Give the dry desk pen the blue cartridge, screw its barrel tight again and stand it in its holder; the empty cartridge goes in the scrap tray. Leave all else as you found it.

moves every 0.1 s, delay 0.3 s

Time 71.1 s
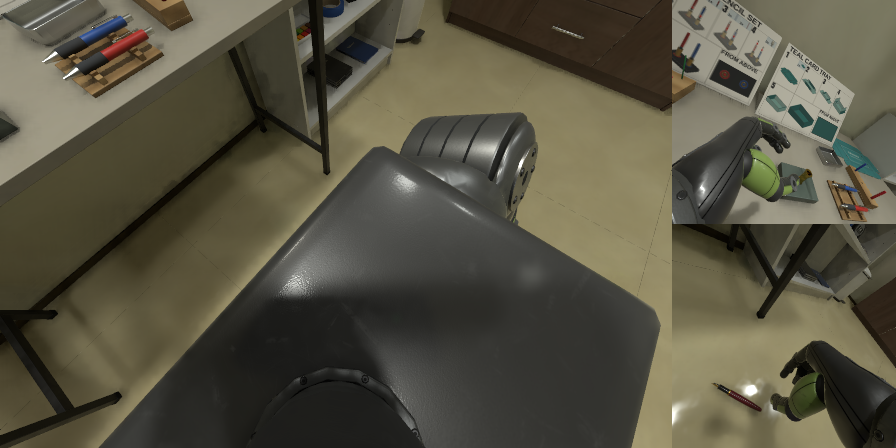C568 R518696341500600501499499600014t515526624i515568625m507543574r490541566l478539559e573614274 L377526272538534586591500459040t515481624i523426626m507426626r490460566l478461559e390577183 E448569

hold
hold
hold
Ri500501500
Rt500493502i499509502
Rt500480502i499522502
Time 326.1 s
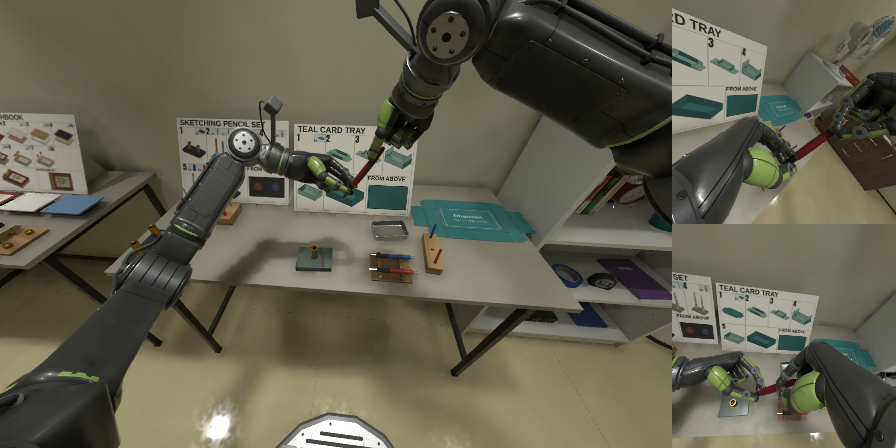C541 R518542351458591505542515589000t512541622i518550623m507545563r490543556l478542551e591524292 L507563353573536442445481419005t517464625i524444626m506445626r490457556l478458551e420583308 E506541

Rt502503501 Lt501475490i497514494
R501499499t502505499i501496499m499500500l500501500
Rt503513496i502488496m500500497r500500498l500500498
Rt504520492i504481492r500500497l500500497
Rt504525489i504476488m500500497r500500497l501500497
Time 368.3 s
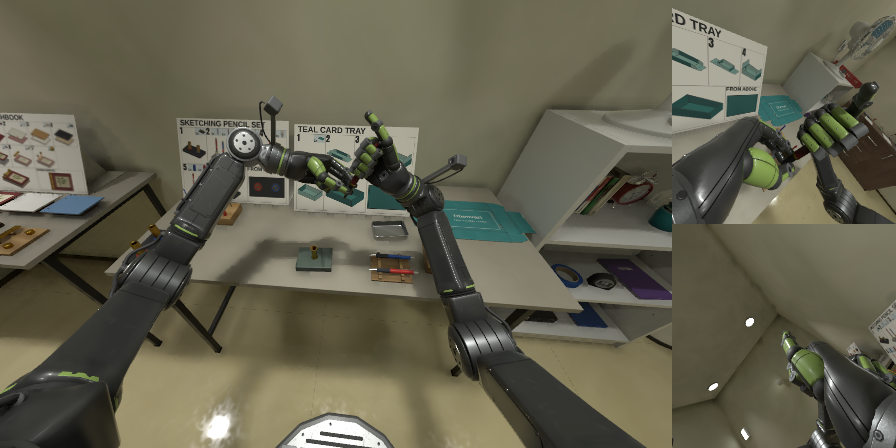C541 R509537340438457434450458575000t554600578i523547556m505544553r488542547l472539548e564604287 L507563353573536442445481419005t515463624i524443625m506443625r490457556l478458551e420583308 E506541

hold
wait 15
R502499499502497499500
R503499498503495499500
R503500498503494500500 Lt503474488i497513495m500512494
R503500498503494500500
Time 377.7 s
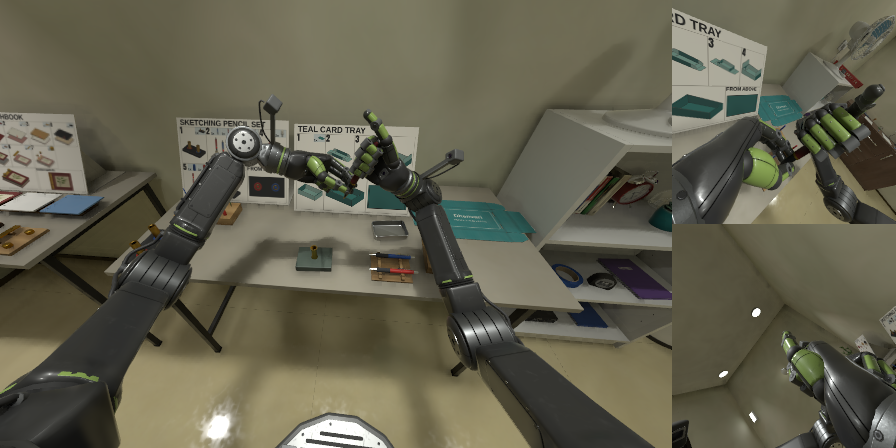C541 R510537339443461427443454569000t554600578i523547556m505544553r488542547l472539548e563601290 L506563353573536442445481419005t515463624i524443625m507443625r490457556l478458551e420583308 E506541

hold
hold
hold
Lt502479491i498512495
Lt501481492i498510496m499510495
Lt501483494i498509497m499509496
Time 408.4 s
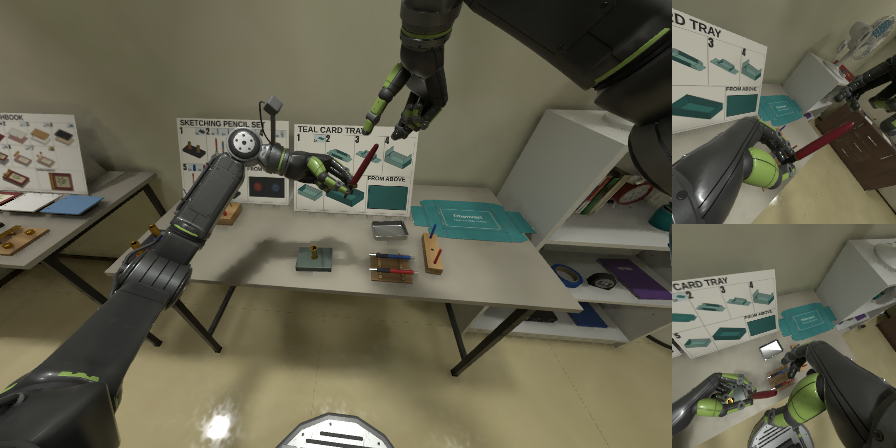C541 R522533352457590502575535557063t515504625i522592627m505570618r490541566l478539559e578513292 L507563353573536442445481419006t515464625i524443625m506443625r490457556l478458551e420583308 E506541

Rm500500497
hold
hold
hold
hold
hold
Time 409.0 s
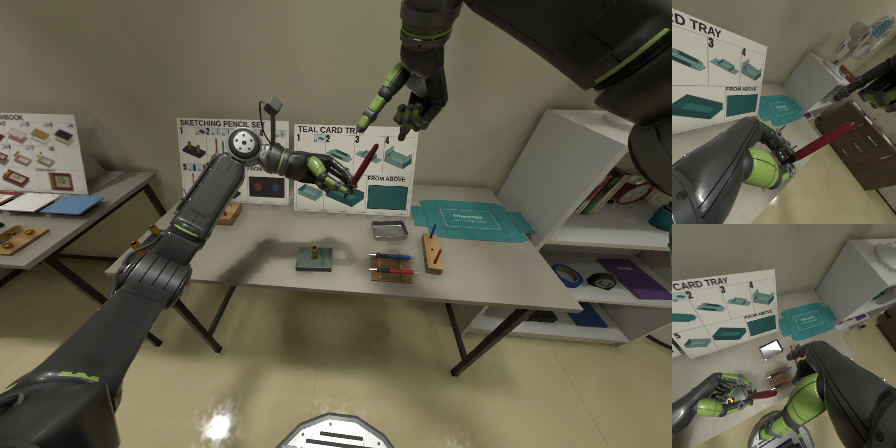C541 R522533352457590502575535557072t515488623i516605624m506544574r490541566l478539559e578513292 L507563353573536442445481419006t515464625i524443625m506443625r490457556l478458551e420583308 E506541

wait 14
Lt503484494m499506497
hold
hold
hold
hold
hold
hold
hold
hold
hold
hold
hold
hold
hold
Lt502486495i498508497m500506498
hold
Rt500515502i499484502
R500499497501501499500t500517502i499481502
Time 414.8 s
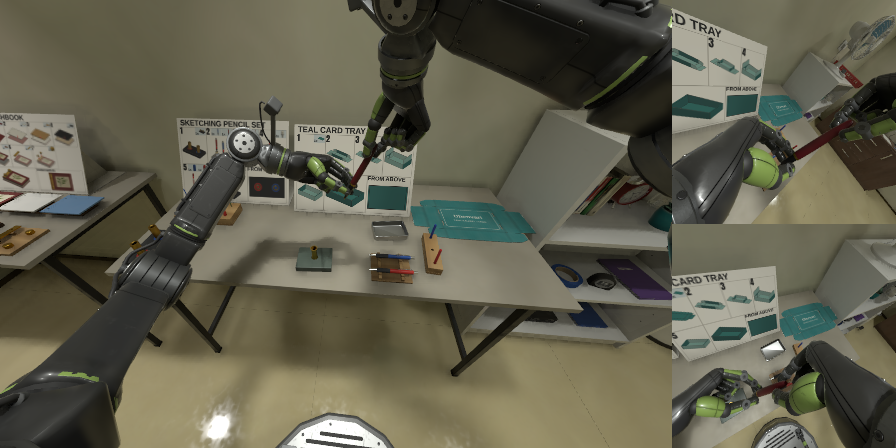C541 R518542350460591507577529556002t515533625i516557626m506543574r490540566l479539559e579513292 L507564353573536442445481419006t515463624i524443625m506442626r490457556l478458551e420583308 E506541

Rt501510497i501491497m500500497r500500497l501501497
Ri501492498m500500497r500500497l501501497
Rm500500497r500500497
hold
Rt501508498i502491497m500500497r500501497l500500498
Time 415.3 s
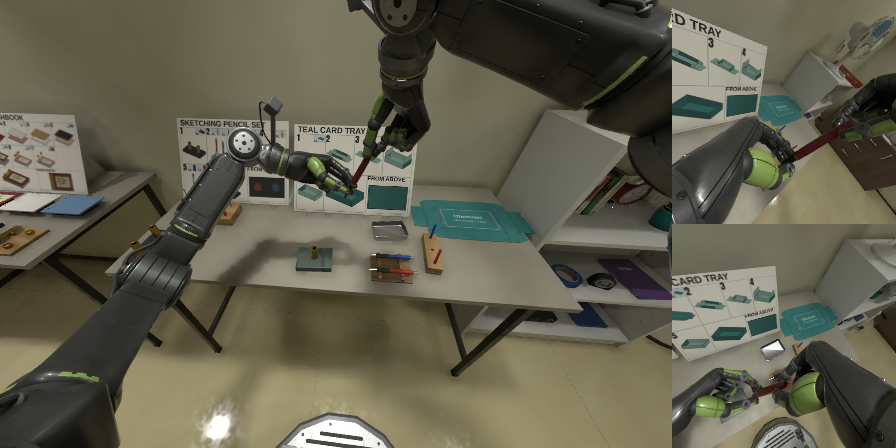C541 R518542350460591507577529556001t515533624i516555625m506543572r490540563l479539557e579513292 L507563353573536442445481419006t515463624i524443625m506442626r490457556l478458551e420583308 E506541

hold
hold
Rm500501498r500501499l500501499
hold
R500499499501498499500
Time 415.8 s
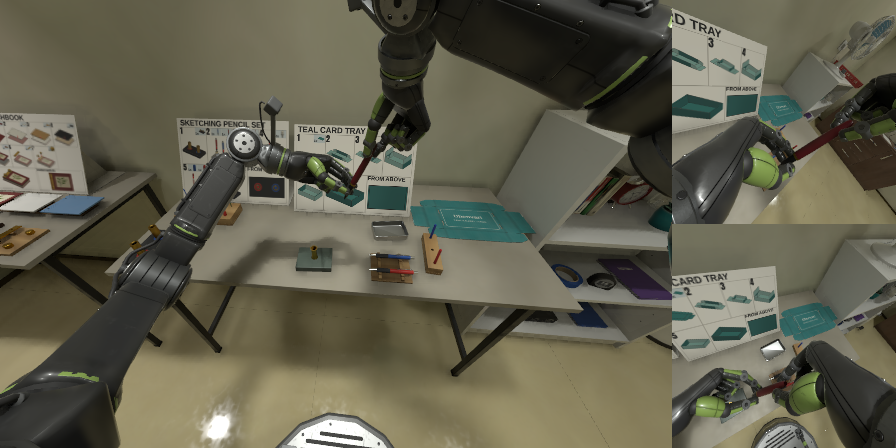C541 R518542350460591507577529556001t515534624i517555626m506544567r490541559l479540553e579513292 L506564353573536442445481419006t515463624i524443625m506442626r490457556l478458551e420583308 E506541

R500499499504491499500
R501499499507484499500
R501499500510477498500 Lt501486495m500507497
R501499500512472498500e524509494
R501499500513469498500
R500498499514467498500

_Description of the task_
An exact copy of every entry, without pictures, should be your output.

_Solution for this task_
Give the dry desk pen the blue cartridge, screw its barrel tight again and stand it in its holder; the empty cartridge goes in the scrap tray. Leave all else as you found it.

moves every 0.1 s, delay 0.3 s

Time 71.1 s
C568 R518696341500600501499499600014t515526624i515568625m507543574r490541566l478539559e573614274 L377526272538534586591500459040t515481624i523426626m507426626r490460566l478461559e390577183 E448569

hold
hold
hold
Ri500501500
Rt500493502i499509502
Rt500480502i499522502
Time 326.1 s
C541 R518542351458591505542515589000t512541622i518550623m507545563r490543556l478542551e591524292 L507563353573536442445481419005t517464625i524444626m506445626r490457556l478458551e420583308 E506541

Rt502503501 Lt501475490i497514494
R501499499t502505499i501496499m499500500l500501500
Rt503513496i502488496m500500497r500500498l500500498
Rt504520492i504481492r500500497l500500497
Rt504525489i504476488m500500497r500500497l501500497
Time 368.3 s
C541 R509537340438457434450458575000t554600578i523547556m505544553r488542547l472539548e564604287 L507563353573536442445481419005t515463624i524443625m506443625r490457556l478458551e420583308 E506541

hold
wait 15
R502499499502497499500
R503499498503495499500
R503500498503494500500 Lt503474488i497513495m500512494
R503500498503494500500
Time 377.7 s
C541 R510537339443461427443454569000t554600578i523547556m505544553r488542547l472539548e563601290 L506563353573536442445481419005t515463624i524443625m507443625r490457556l478458551e420583308 E506541

hold
hold
hold
Lt502479491i498512495
Lt501481492i498510496m499510495
Lt501483494i498509497m499509496
Time 408.4 s
C541 R522533352457590502575535557063t515504625i522592627m505570618r490541566l478539559e578513292 L507563353573536442445481419006t515464625i524443625m506443625r490457556l478458551e420583308 E506541

Rm500500497
hold
hold
hold
hold
hold
Time 409.0 s
C541 R522533352457590502575535557072t515488623i516605624m506544574r490541566l478539559e578513292 L507563353573536442445481419006t515464625i524443625m506443625r490457556l478458551e420583308 E506541

wait 14
Lt503484494m499506497
hold
hold
hold
hold
hold
hold
hold
hold
hold
hold
hold
hold
hold
Lt502486495i498508497m500506498
hold
Rt500515502i499484502
R500499497501501499500t500517502i499481502
Time 414.8 s
C541 R518542350460591507577529556002t515533625i516557626m506543574r490540566l479539559e579513292 L507564353573536442445481419006t515463624i524443625m506442626r490457556l478458551e420583308 E506541

Rt501510497i501491497m500500497r500500497l501501497
Ri501492498m500500497r500500497l501501497
Rm500500497r500500497
hold
Rt501508498i502491497m500500497r500501497l500500498
Time 415.3 s
C541 R518542350460591507577529556001t515533624i516555625m506543572r490540563l479539557e579513292 L507563353573536442445481419006t515463624i524443625m506442626r490457556l478458551e420583308 E506541

hold
hold
Rm500501498r500501499l500501499
hold
R500499499501498499500
Time 415.8 s
C541 R518542350460591507577529556001t515534624i517555626m506544567r490541559l479540553e579513292 L506564353573536442445481419006t515463624i524443625m506442626r490457556l478458551e420583308 E506541

R500499499504491499500
R501499499507484499500
R501499500510477498500 Lt501486495m500507497
R501499500512472498500e524509494
R501499500513469498500
R500498499514467498500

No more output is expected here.